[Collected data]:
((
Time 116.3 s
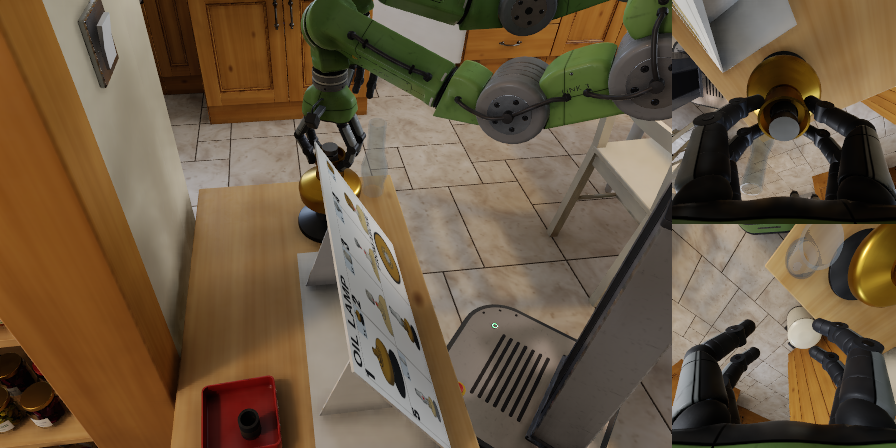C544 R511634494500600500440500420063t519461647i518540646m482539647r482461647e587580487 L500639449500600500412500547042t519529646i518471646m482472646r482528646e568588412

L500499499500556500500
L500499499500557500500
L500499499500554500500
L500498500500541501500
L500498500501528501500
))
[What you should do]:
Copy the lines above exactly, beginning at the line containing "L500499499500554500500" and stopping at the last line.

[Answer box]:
L500499499500554500500
L500498500500541501500
L500498500501528501500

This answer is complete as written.